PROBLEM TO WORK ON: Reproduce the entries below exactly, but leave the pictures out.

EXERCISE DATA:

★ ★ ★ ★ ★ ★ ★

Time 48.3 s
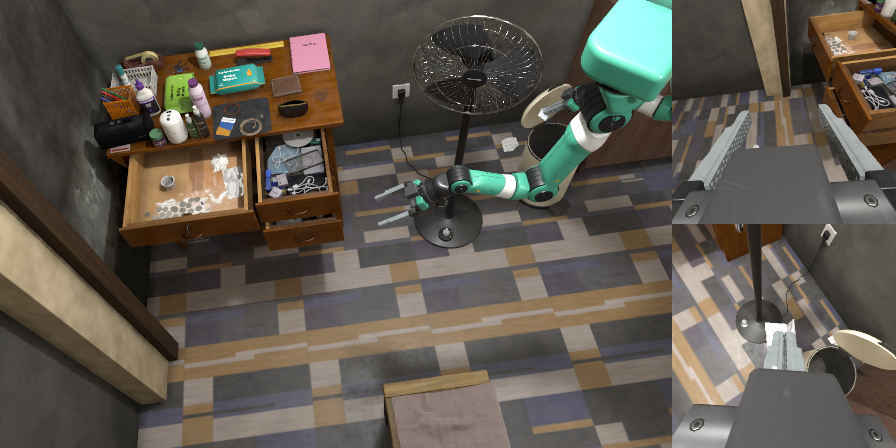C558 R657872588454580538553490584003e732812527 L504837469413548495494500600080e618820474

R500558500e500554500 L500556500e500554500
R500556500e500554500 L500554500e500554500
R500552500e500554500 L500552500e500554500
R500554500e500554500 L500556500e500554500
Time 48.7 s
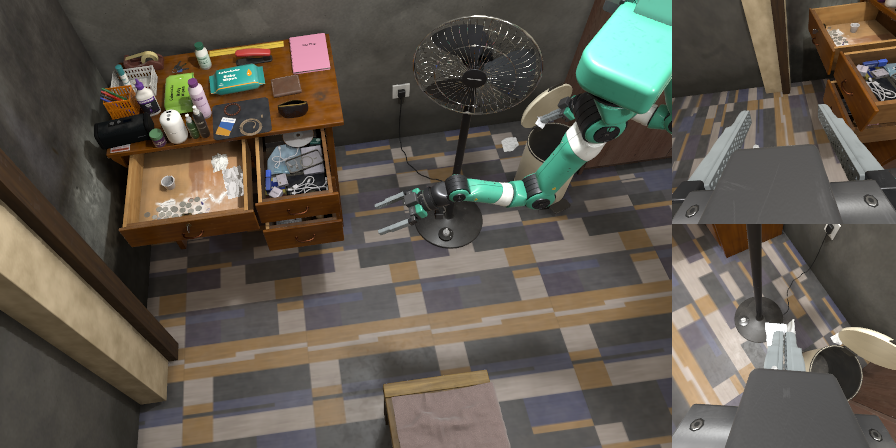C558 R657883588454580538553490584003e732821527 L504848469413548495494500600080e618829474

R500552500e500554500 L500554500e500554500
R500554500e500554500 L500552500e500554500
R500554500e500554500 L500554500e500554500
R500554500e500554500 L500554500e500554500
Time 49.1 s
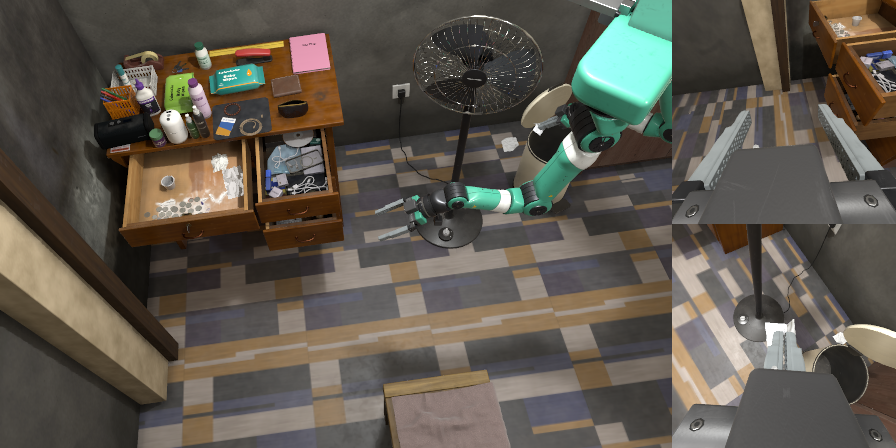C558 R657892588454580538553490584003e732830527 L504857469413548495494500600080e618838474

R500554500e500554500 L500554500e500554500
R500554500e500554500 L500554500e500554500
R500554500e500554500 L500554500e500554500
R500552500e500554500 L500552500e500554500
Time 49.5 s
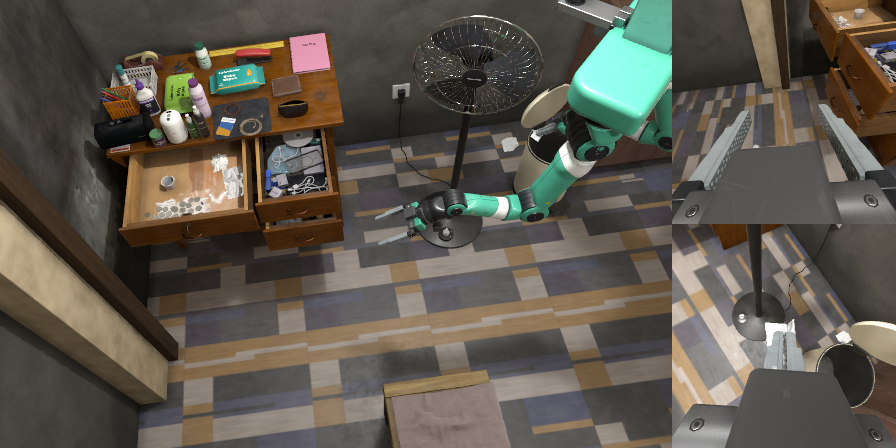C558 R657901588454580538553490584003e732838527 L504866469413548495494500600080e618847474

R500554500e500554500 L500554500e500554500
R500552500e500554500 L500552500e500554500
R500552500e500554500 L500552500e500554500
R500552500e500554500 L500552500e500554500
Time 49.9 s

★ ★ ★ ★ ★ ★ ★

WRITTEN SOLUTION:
Time 48.3 s
C558 R657872588454580538553490584003e732812527 L504837469413548495494500600080e618820474

R500558500e500554500 L500556500e500554500
R500556500e500554500 L500554500e500554500
R500552500e500554500 L500552500e500554500
R500554500e500554500 L500556500e500554500
Time 48.7 s
C558 R657883588454580538553490584003e732821527 L504848469413548495494500600080e618829474

R500552500e500554500 L500554500e500554500
R500554500e500554500 L500552500e500554500
R500554500e500554500 L500554500e500554500
R500554500e500554500 L500554500e500554500
Time 49.1 s
C558 R657892588454580538553490584003e732830527 L504857469413548495494500600080e618838474

R500554500e500554500 L500554500e500554500
R500554500e500554500 L500554500e500554500
R500554500e500554500 L500554500e500554500
R500552500e500554500 L500552500e500554500
Time 49.5 s
C558 R657901588454580538553490584003e732838527 L504866469413548495494500600080e618847474

R500554500e500554500 L500554500e500554500
R500552500e500554500 L500552500e500554500
R500552500e500554500 L500552500e500554500
R500552500e500554500 L500552500e500554500
Time 49.9 s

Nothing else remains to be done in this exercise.